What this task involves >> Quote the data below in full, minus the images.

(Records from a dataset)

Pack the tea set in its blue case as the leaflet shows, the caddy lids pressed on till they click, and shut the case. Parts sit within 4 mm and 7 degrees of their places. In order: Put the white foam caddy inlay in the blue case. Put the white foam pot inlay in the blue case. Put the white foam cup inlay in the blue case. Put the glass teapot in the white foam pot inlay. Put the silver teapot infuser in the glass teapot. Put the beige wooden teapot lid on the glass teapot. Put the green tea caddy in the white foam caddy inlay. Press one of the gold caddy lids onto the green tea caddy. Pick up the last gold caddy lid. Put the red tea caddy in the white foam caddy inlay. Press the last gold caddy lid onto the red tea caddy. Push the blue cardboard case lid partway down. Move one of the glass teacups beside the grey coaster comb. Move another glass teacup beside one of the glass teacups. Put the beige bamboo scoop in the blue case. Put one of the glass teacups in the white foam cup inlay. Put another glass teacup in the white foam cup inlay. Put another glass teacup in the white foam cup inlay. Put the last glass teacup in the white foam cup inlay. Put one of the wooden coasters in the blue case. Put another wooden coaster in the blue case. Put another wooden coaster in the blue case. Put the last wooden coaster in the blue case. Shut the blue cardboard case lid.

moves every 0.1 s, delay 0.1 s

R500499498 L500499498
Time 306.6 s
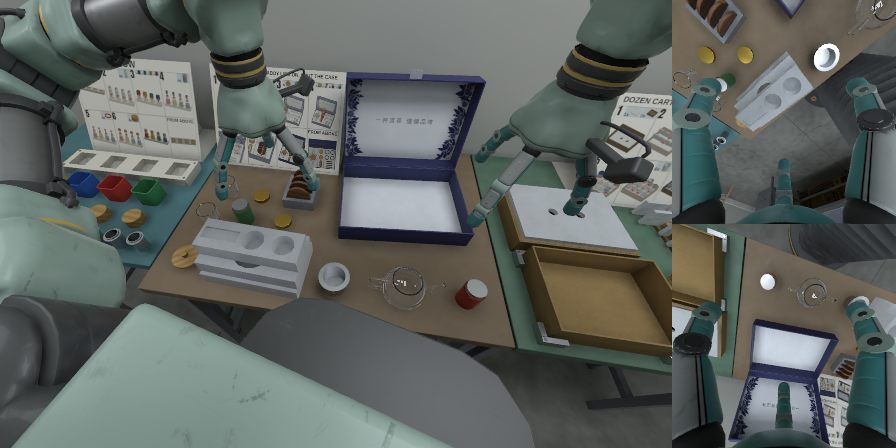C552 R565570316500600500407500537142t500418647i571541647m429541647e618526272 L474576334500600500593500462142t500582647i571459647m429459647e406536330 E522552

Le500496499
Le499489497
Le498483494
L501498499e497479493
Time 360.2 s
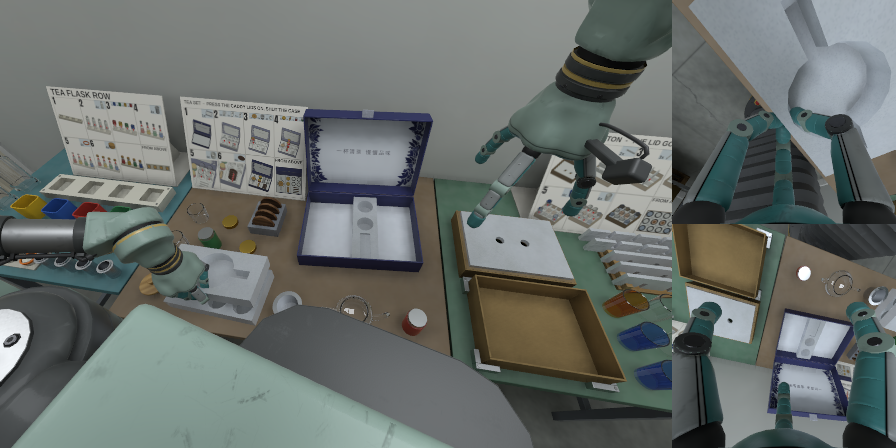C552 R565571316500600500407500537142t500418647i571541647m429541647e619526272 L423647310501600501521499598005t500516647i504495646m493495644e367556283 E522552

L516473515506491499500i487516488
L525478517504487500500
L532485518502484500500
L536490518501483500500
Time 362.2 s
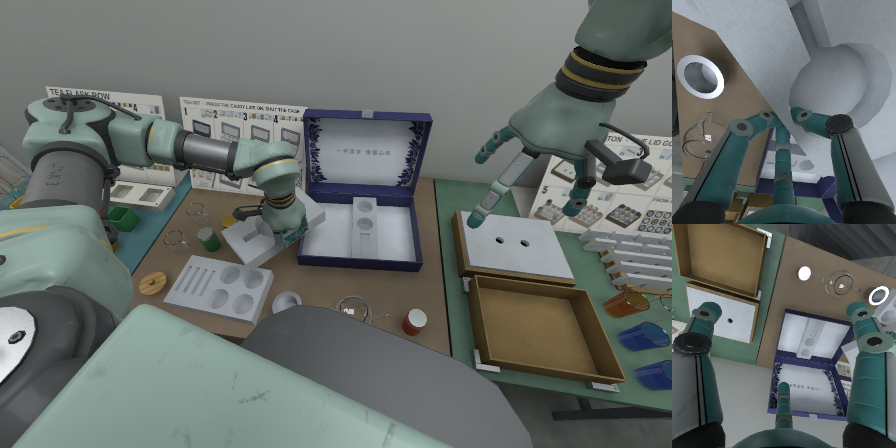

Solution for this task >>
Pack the tea set in its blue case as the leaflet shows, the caddy lids pressed on till they click, and shut the case. Parts sit within 4 mm and 7 degrees of their places. In order: Put the white foam caddy inlay in the blue case. Put the white foam pot inlay in the blue case. Put the white foam cup inlay in the blue case. Put the glass teapot in the white foam pot inlay. Put the silver teapot infuser in the glass teapot. Put the beige wooden teapot lid on the glass teapot. Put the green tea caddy in the white foam caddy inlay. Press one of the gold caddy lids onto the green tea caddy. Pick up the last gold caddy lid. Put the red tea caddy in the white foam caddy inlay. Press the last gold caddy lid onto the red tea caddy. Push the blue cardboard case lid partway down. Move one of the glass teacups beside the grey coaster comb. Move another glass teacup beside one of the glass teacups. Put the beige bamboo scoop in the blue case. Put one of the glass teacups in the white foam cup inlay. Put another glass teacup in the white foam cup inlay. Put another glass teacup in the white foam cup inlay. Put the last glass teacup in the white foam cup inlay. Put one of the wooden coasters in the blue case. Put another wooden coaster in the blue case. Put another wooden coaster in the blue case. Put the last wooden coaster in the blue case. Shut the blue cardboard case lid.

moves every 0.1 s, delay 0.1 s

R500499498 L500499498
Time 306.6 s
C552 R565570316500600500407500537142t500418647i571541647m429541647e618526272 L474576334500600500593500462142t500582647i571459647m429459647e406536330 E522552

Le500496499
Le499489497
Le498483494
L501498499e497479493
Time 360.2 s
C552 R565571316500600500407500537142t500418647i571541647m429541647e619526272 L423647310501600501521499598005t500516647i504495646m493495644e367556283 E522552

L516473515506491499500i487516488
L525478517504487500500
L532485518502484500500
L536490518501483500500
Time 362.2 s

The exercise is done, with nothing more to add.